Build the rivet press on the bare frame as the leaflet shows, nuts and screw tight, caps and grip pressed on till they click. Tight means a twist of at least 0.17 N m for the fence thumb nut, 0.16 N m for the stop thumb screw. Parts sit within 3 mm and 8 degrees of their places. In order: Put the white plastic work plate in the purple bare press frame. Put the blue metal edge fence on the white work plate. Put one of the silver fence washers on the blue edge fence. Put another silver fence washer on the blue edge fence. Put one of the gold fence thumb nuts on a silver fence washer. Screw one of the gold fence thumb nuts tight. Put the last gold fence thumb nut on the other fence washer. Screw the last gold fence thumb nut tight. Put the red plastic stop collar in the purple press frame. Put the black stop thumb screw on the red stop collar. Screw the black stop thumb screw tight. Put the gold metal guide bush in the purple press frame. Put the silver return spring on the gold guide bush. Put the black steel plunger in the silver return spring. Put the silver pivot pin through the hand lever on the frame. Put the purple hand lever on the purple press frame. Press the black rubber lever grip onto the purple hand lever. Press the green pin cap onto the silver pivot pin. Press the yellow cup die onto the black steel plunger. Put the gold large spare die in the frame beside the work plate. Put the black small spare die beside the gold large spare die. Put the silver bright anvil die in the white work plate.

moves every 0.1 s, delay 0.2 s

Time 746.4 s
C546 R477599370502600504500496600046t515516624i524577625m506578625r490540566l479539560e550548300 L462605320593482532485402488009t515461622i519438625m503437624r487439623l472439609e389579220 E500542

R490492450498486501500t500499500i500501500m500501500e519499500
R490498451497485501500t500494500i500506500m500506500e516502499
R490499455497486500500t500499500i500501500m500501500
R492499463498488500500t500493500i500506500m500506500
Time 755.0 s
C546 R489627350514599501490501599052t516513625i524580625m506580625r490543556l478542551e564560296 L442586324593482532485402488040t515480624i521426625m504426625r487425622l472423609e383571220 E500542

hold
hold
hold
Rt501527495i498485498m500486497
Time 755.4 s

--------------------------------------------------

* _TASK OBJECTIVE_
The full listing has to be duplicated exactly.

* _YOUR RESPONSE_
Build the rivet press on the bare frame as the leaflet shows, nuts and screw tight, caps and grip pressed on till they click. Tight means a twist of at least 0.17 N m for the fence thumb nut, 0.16 N m for the stop thumb screw. Parts sit within 3 mm and 8 degrees of their places. In order: Put the white plastic work plate in the purple bare press frame. Put the blue metal edge fence on the white work plate. Put one of the silver fence washers on the blue edge fence. Put another silver fence washer on the blue edge fence. Put one of the gold fence thumb nuts on a silver fence washer. Screw one of the gold fence thumb nuts tight. Put the last gold fence thumb nut on the other fence washer. Screw the last gold fence thumb nut tight. Put the red plastic stop collar in the purple press frame. Put the black stop thumb screw on the red stop collar. Screw the black stop thumb screw tight. Put the gold metal guide bush in the purple press frame. Put the silver return spring on the gold guide bush. Put the black steel plunger in the silver return spring. Put the silver pivot pin through the hand lever on the frame. Put the purple hand lever on the purple press frame. Press the black rubber lever grip onto the purple hand lever. Press the green pin cap onto the silver pivot pin. Press the yellow cup die onto the black steel plunger. Put the gold large spare die in the frame beside the work plate. Put the black small spare die beside the gold large spare die. Put the silver bright anvil die in the white work plate.

moves every 0.1 s, delay 0.2 s

Time 746.4 s
C546 R477599370502600504500496600046t515516624i524577625m506578625r490540566l479539560e550548300 L462605320593482532485402488009t515461622i519438625m503437624r487439623l472439609e389579220 E500542

R490492450498486501500t500499500i500501500m500501500e519499500
R490498451497485501500t500494500i500506500m500506500e516502499
R490499455497486500500t500499500i500501500m500501500
R492499463498488500500t500493500i500506500m500506500
Time 755.0 s
C546 R489627350514599501490501599052t516513625i524580625m506580625r490543556l478542551e564560296 L442586324593482532485402488040t515480624i521426625m504426625r487425622l472423609e383571220 E500542

hold
hold
hold
Rt501527495i498485498m500486497
Time 755.4 s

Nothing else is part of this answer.